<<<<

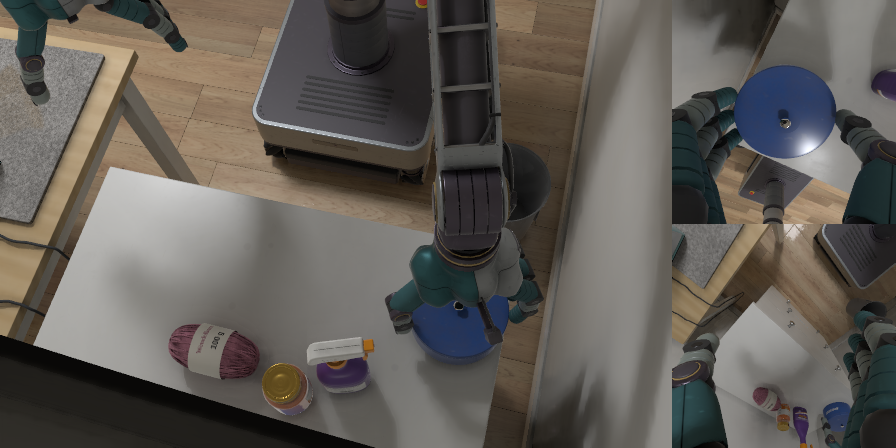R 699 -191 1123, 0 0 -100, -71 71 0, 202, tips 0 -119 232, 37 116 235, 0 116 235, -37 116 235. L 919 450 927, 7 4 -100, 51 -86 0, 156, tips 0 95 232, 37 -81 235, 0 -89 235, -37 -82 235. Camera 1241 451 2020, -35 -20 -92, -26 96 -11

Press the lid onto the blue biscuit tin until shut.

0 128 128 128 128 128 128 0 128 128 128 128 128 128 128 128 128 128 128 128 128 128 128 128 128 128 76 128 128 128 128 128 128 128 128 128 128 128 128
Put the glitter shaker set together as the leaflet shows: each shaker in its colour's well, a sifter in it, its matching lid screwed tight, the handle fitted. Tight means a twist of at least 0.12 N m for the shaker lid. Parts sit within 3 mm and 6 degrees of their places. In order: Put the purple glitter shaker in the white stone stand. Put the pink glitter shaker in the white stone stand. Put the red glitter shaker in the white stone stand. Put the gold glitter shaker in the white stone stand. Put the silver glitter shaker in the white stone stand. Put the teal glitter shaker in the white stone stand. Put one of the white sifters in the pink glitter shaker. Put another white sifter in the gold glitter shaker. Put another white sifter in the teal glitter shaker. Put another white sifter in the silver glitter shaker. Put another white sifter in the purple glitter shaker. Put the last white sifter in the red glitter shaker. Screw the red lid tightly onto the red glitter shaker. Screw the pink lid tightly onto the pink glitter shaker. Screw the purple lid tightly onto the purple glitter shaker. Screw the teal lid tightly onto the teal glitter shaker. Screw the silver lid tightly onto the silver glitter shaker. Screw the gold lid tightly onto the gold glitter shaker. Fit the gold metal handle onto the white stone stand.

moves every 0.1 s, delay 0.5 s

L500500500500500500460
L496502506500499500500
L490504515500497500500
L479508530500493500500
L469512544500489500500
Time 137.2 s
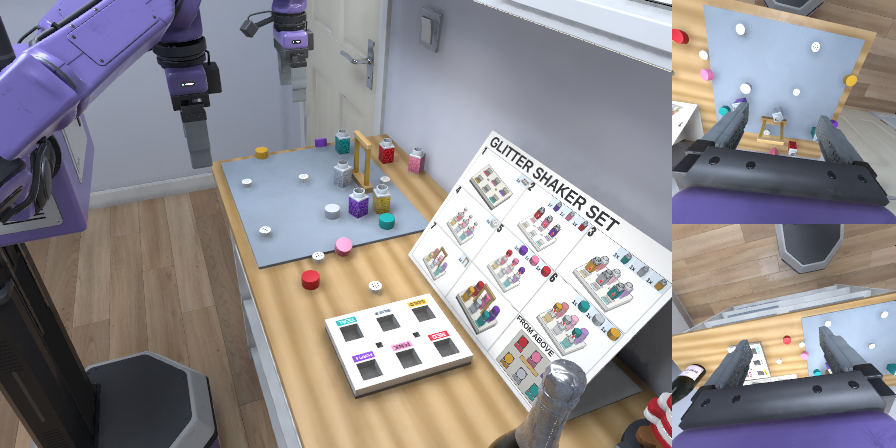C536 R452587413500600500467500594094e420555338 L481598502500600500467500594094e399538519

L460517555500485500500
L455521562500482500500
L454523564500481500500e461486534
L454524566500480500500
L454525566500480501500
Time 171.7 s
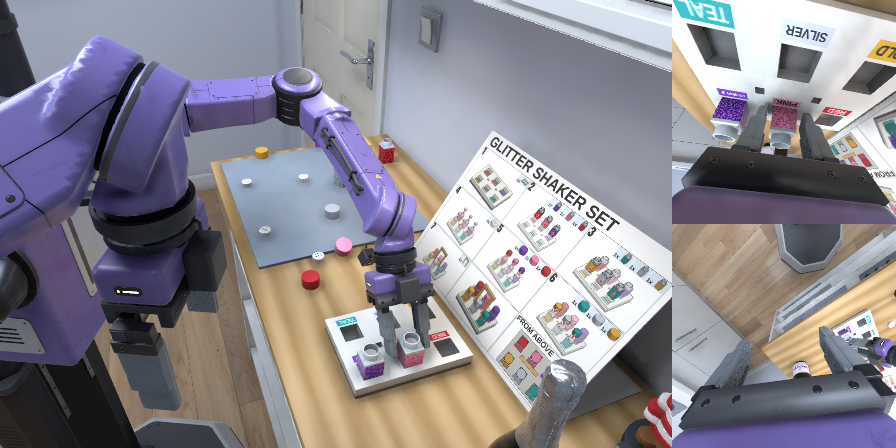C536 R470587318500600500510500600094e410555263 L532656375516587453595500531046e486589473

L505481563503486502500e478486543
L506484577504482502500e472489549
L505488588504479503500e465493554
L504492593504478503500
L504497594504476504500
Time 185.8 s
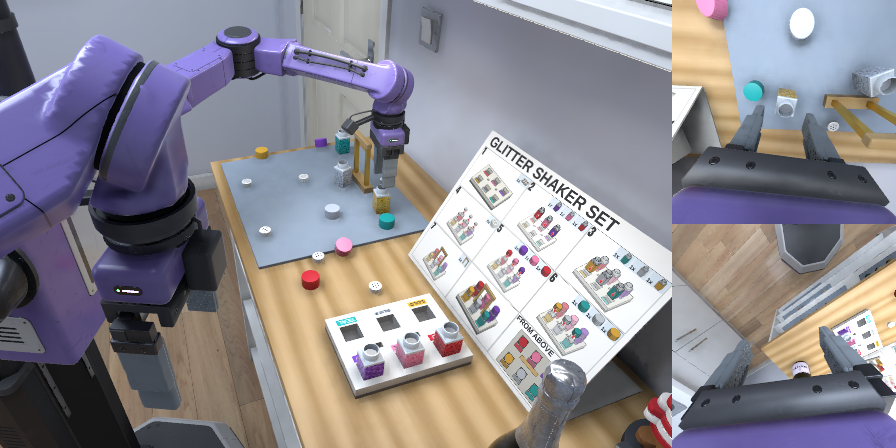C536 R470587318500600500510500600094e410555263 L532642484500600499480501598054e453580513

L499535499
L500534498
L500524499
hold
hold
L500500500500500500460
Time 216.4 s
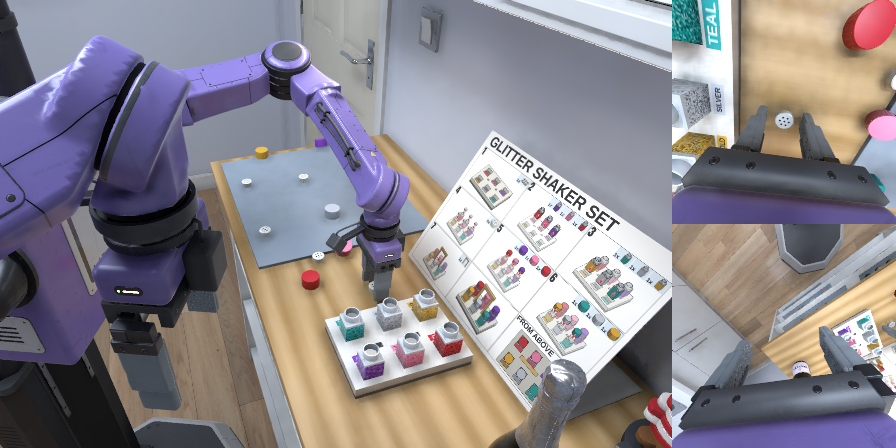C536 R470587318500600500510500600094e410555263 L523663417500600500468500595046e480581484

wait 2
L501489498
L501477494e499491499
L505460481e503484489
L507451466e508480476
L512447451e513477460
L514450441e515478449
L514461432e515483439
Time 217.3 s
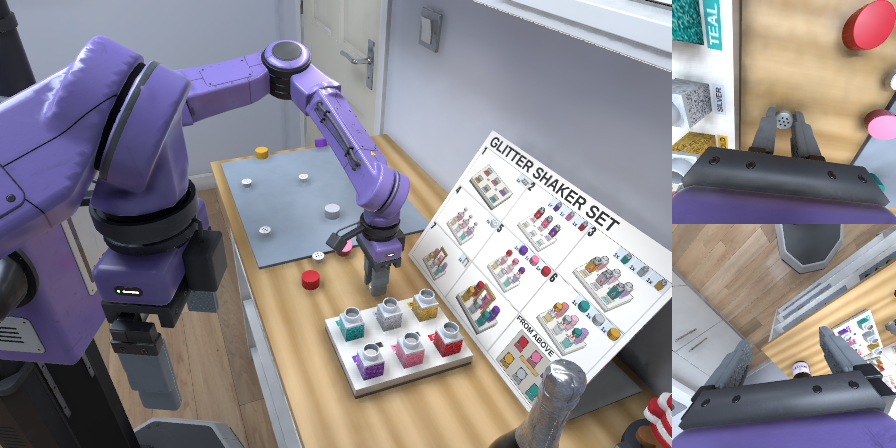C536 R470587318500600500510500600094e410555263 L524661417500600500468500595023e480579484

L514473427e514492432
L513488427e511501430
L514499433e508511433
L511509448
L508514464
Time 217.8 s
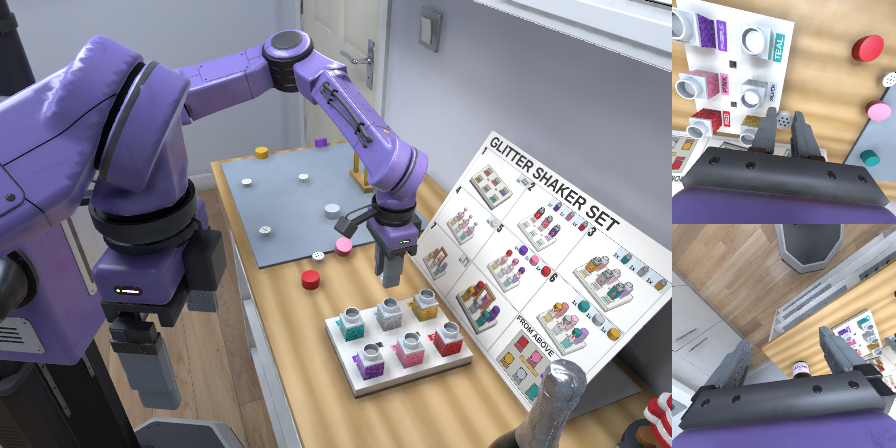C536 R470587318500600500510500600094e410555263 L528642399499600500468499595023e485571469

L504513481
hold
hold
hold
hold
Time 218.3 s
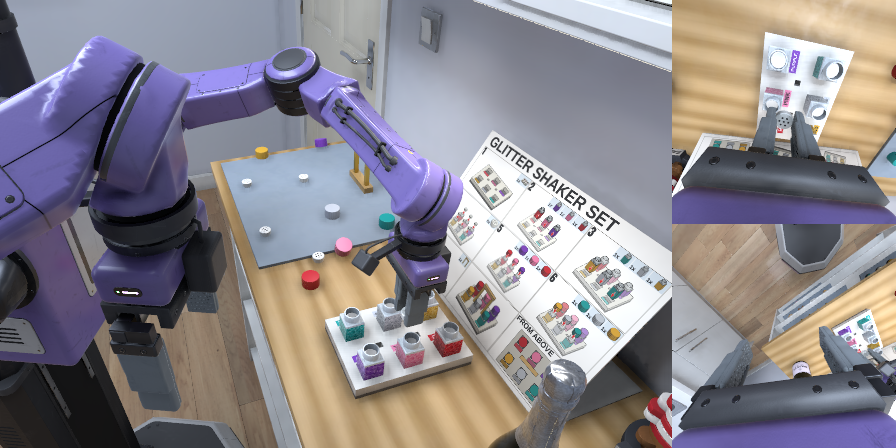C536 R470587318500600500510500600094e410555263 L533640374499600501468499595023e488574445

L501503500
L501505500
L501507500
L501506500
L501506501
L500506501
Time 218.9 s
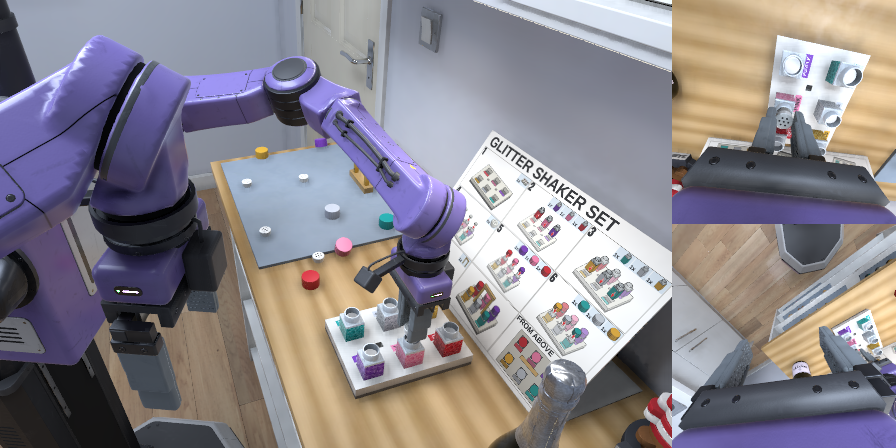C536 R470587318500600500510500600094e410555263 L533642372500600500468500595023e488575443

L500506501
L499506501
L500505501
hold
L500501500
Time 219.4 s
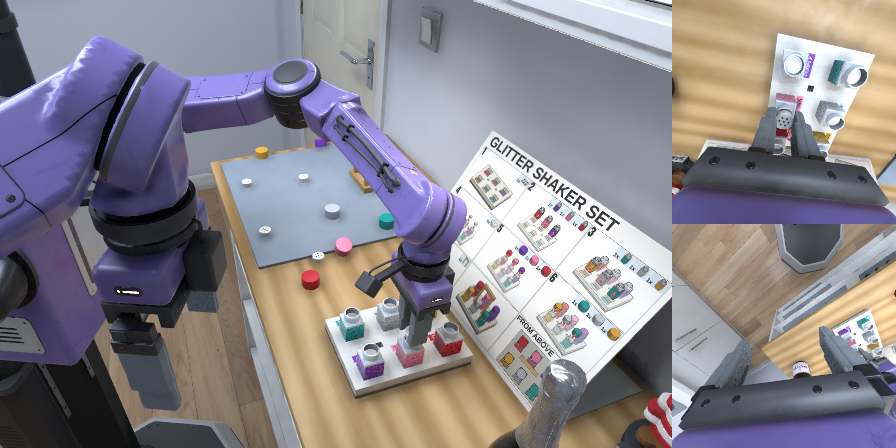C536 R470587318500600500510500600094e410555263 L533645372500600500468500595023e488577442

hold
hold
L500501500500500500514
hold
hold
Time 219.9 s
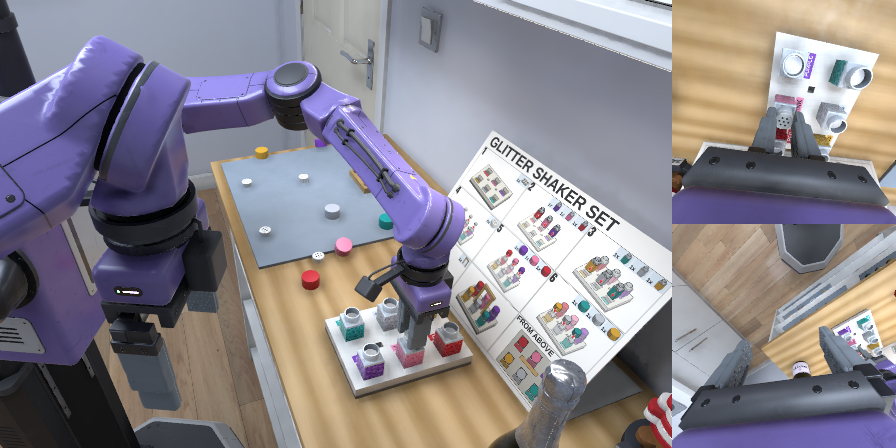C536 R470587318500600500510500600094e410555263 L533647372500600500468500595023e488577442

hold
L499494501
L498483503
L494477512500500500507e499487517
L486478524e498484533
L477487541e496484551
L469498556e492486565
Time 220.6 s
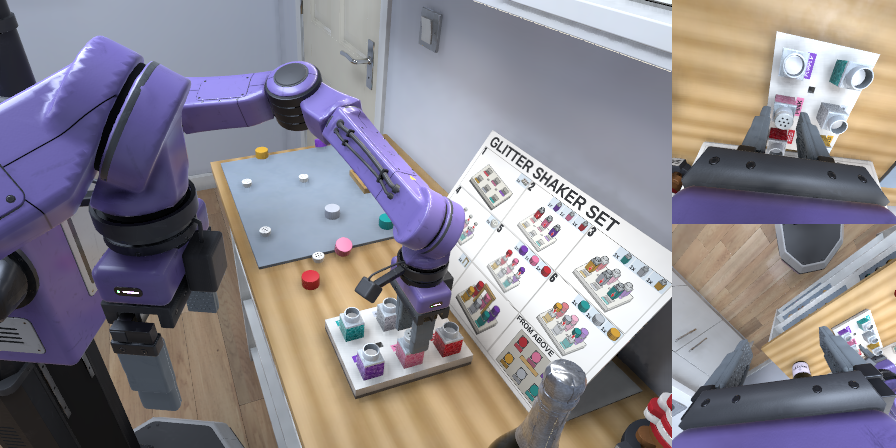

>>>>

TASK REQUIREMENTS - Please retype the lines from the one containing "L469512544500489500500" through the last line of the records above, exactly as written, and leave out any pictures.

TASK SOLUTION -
L469512544500489500500
Time 137.2 s
C536 R452587413500600500467500594094e420555338 L481598502500600500467500594094e399538519

L460517555500485500500
L455521562500482500500
L454523564500481500500e461486534
L454524566500480500500
L454525566500480501500
Time 171.7 s
C536 R470587318500600500510500600094e410555263 L532656375516587453595500531046e486589473

L505481563503486502500e478486543
L506484577504482502500e472489549
L505488588504479503500e465493554
L504492593504478503500
L504497594504476504500
Time 185.8 s
C536 R470587318500600500510500600094e410555263 L532642484500600499480501598054e453580513

L499535499
L500534498
L500524499
hold
hold
L500500500500500500460
Time 216.4 s
C536 R470587318500600500510500600094e410555263 L523663417500600500468500595046e480581484

wait 2
L501489498
L501477494e499491499
L505460481e503484489
L507451466e508480476
L512447451e513477460
L514450441e515478449
L514461432e515483439
Time 217.3 s
C536 R470587318500600500510500600094e410555263 L524661417500600500468500595023e480579484

L514473427e514492432
L513488427e511501430
L514499433e508511433
L511509448
L508514464
Time 217.8 s
C536 R470587318500600500510500600094e410555263 L528642399499600500468499595023e485571469

L504513481
hold
hold
hold
hold
Time 218.3 s
C536 R470587318500600500510500600094e410555263 L533640374499600501468499595023e488574445

L501503500
L501505500
L501507500
L501506500
L501506501
L500506501
Time 218.9 s
C536 R470587318500600500510500600094e410555263 L533642372500600500468500595023e488575443

L500506501
L499506501
L500505501
hold
L500501500
Time 219.4 s
C536 R470587318500600500510500600094e410555263 L533645372500600500468500595023e488577442

hold
hold
L500501500500500500514
hold
hold
Time 219.9 s
C536 R470587318500600500510500600094e410555263 L533647372500600500468500595023e488577442

hold
L499494501
L498483503
L494477512500500500507e499487517
L486478524e498484533
L477487541e496484551
L469498556e492486565
Time 220.6 s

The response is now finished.